Opinião
A realidade aprofunda a realidade
Basta folhear um jornal ou ouvir um noticiário para perceber que tudo o que nos chega aos olhos e aos ouvidos é muito menos do que a realidade inimitável é.
À Fundação Dom Belchior Carneiro
Há assuntos sobre os quais é mais complexo pensar ou escrever porque, por razões várias, pertencem a uma esfera onde até o diálogo connosco próprios é atravessado pelos grandes medos e pelos maiores tabus.
Por razões pessoais conheço bem lares de terceira idade.
Reflectir sobre essa circunstância pertence a esse lugar nebuloso que preferia não ter conhecido durante os meus dias.
Dias que a idade adulta já me mostrou, de forma aguda, que não estão sujeitos a qualquer preferência.
No actual contexto de pandemia escrever ou pensar sobre o que é um lar de terceira idade e o que é ter neles a viver pessoas que nos são próximas aprofunda, complexifica e aumenta até, o espectro de sentimentos que a este respeito julgara possíveis.
Basta folhear um jornal ou ouvir um noticiário para perceber que tudo o que nos chega aos olhos e aos ouvidos é muito menos do que a realidade inimitável é.
E não, deixar os nossos num lar de terceira idade não é como deixar uma criança numa creche, ou num campo de férias ou mesmo num colégio interno.
A opção por estes lugares é geralmente ditada pela incapacidade de dar resposta prática às demências, às doenças do foro neurológico, às limitações físicas que inviabilizam a independência e por essa parafernália de enfermidades que nos prolongam a vida, a que custo...

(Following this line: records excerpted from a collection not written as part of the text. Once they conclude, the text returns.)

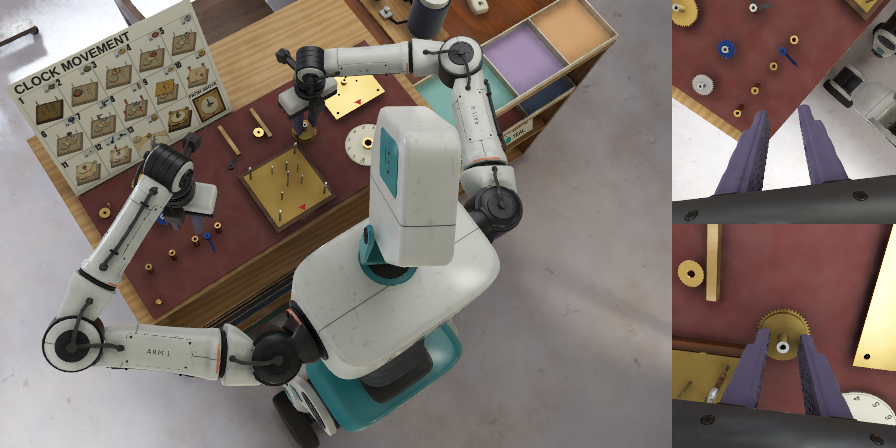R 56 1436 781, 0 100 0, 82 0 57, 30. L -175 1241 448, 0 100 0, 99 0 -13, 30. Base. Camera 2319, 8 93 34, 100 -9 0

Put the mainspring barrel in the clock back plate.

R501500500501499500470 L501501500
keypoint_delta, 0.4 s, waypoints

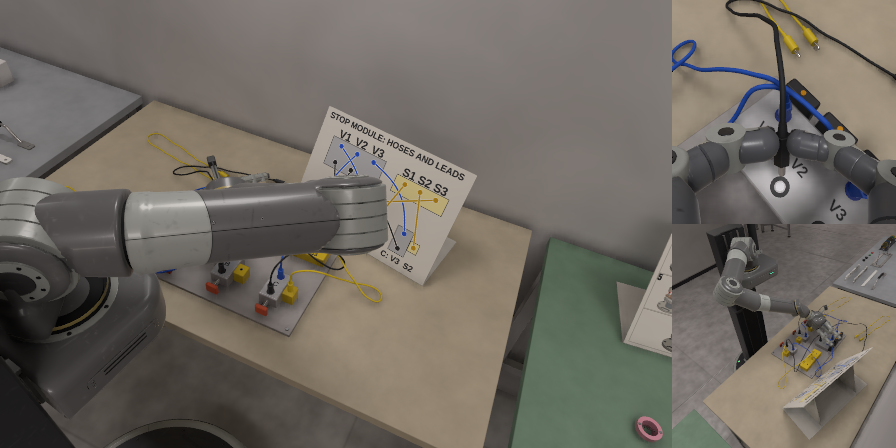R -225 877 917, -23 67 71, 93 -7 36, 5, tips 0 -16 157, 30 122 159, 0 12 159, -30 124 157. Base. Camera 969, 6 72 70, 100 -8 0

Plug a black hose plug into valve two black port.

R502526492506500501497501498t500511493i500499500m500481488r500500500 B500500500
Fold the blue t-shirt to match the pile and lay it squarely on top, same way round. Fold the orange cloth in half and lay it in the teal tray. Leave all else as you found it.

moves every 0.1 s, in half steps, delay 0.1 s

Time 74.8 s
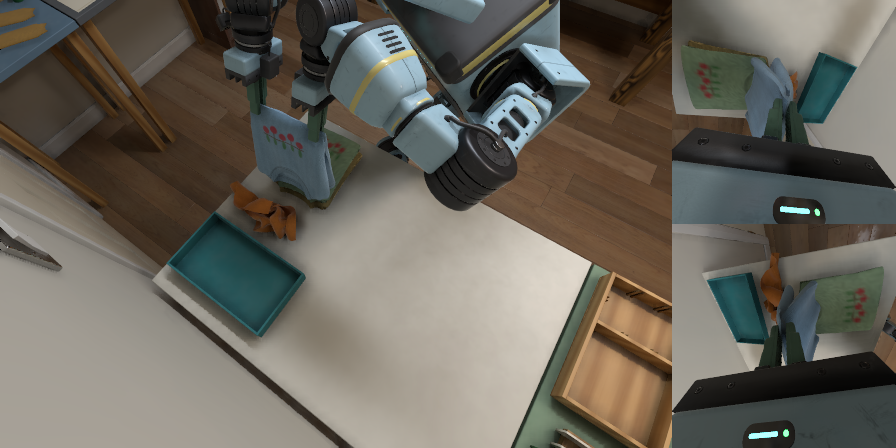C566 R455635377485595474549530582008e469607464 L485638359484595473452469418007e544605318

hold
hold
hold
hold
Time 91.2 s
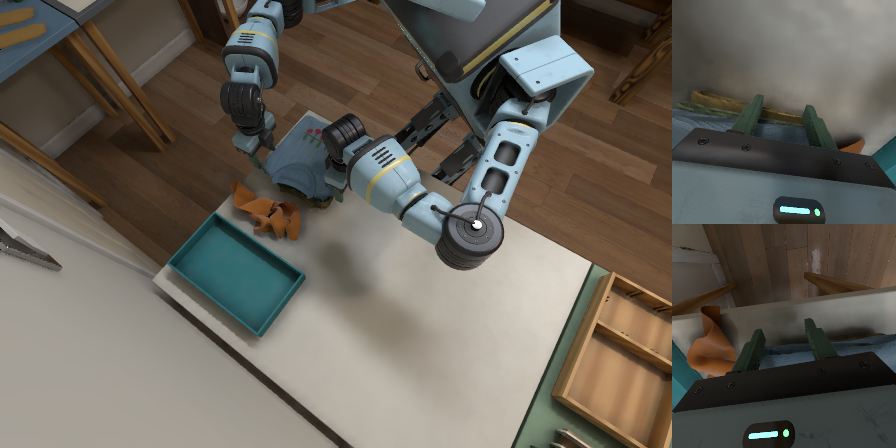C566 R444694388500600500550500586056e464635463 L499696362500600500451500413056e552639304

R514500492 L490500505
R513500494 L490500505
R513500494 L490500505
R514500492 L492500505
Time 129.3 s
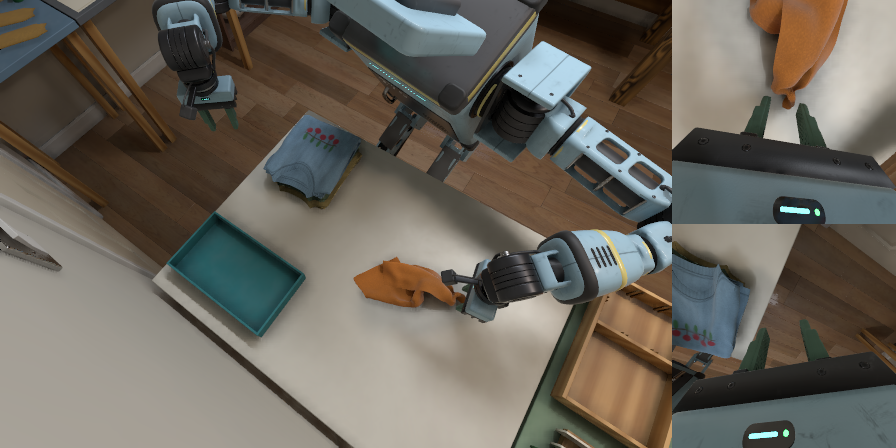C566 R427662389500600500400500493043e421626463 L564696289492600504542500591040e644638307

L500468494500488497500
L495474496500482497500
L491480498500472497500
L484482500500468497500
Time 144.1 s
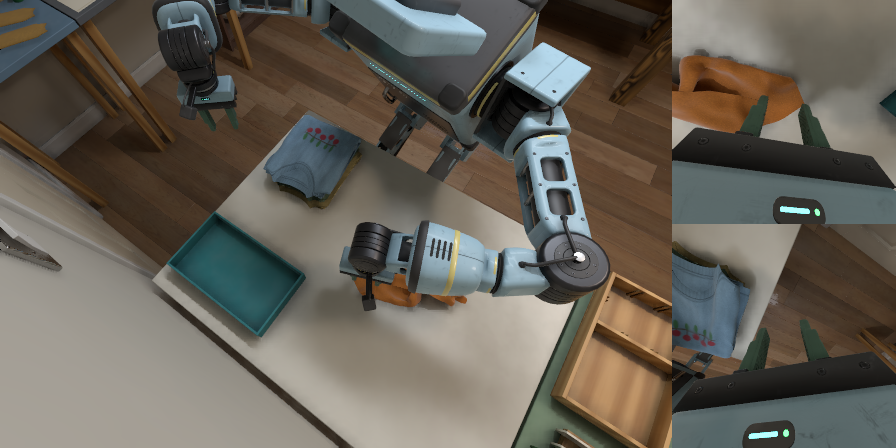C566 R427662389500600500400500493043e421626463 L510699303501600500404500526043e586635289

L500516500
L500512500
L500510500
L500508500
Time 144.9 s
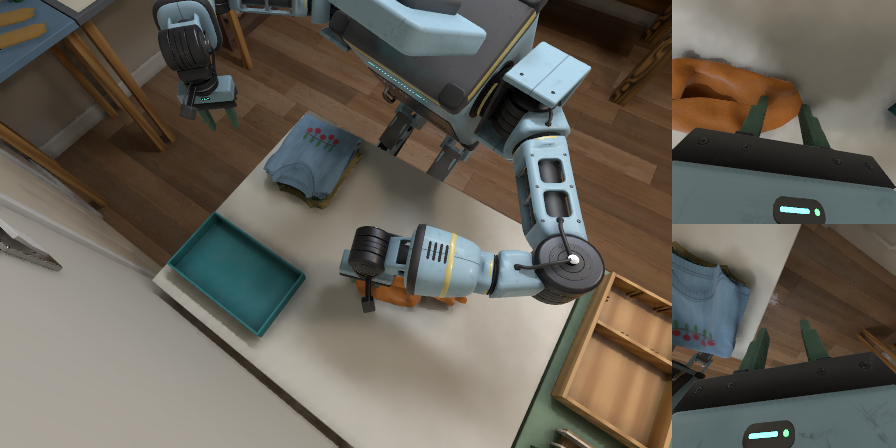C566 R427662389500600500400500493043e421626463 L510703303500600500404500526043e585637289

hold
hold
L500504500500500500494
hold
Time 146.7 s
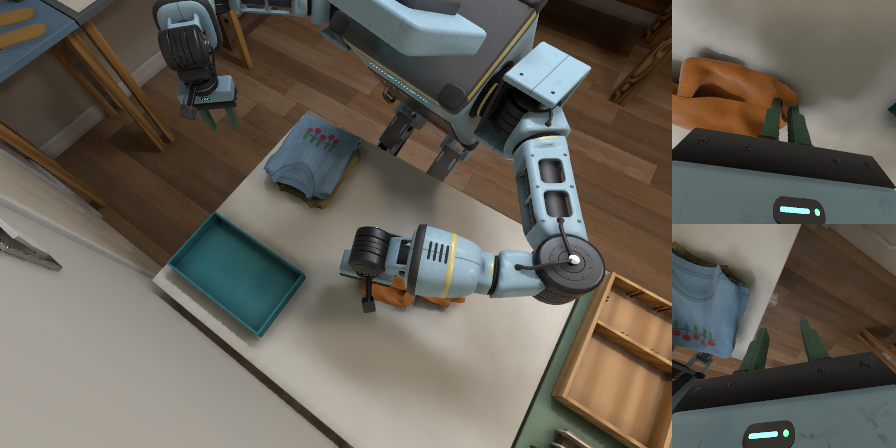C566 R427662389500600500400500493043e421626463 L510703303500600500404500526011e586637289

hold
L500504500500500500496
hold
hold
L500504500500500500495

Os dias, os meus dias e acredito que os de muitos que como eu convivem com esta circunstância, passaram a reger-se por essa fina e quase indizível película que é a confiança e a transferência da dimensão do afecto (e de muitas outras...) para mãos alheias.
E face à incomunicabilidade com que as demências nos confrontam e que nos roubam a voz e a lucidez que nos poderia sossegar a dúvida e a culpa calada, só nos resta mesmo acreditar que essa película é translúcida e que nos permite ter uma aproximação fiel ao que realmente acontece ali.
Só que agora ao longe, de máscara e com visitas quase laboratoriais cuja distância ditada por vidros de separação nos retira ainda esse já remoto consolo que eram o do toque e da modulação afectuosa da voz.
Uma crónica não chega sintetizar toda esta avassaladora realidade que é o envelhecimento e de como o enquadrar condignamente no tempo em que vivemos. E a história que vivo é apesar de tudo uma história ditada por alguma sorte.
Posso convocar a palavra confiança e sei que não é opaco o vidro que me separa da realidade que vejo há alguns anos.
Na última visita laboratorial que fiz e esse lugar que me alberga o destinatário do afecto que acabara de superar mais um momento de instabilidade física, a auxiliar que o acompanha há mais tempo e a enfermeira que cuidou dele à cabeceira de modo a evitar todas as implicações de uma ida ao hospital atendendo a esta ameaça invisível que paira sobre nós desde Março, partilhavam comigo a alegria de mais esta vitória de toda a equipa de cuidados do lar. Uma alegria toldada, contudo, pelo cansaço e pelo peso diário de poderem ser o rastilho para esse outro cenário que nos chega diariamente pelas notícias.
Toldada também pela solidão de nós todos que entre vidros, máscaras e cheiro a álcool desinfectante, nos interrogamos sobre o sentido destes dias-proveta,
E a minha é apesar de tudo uma história com sorte.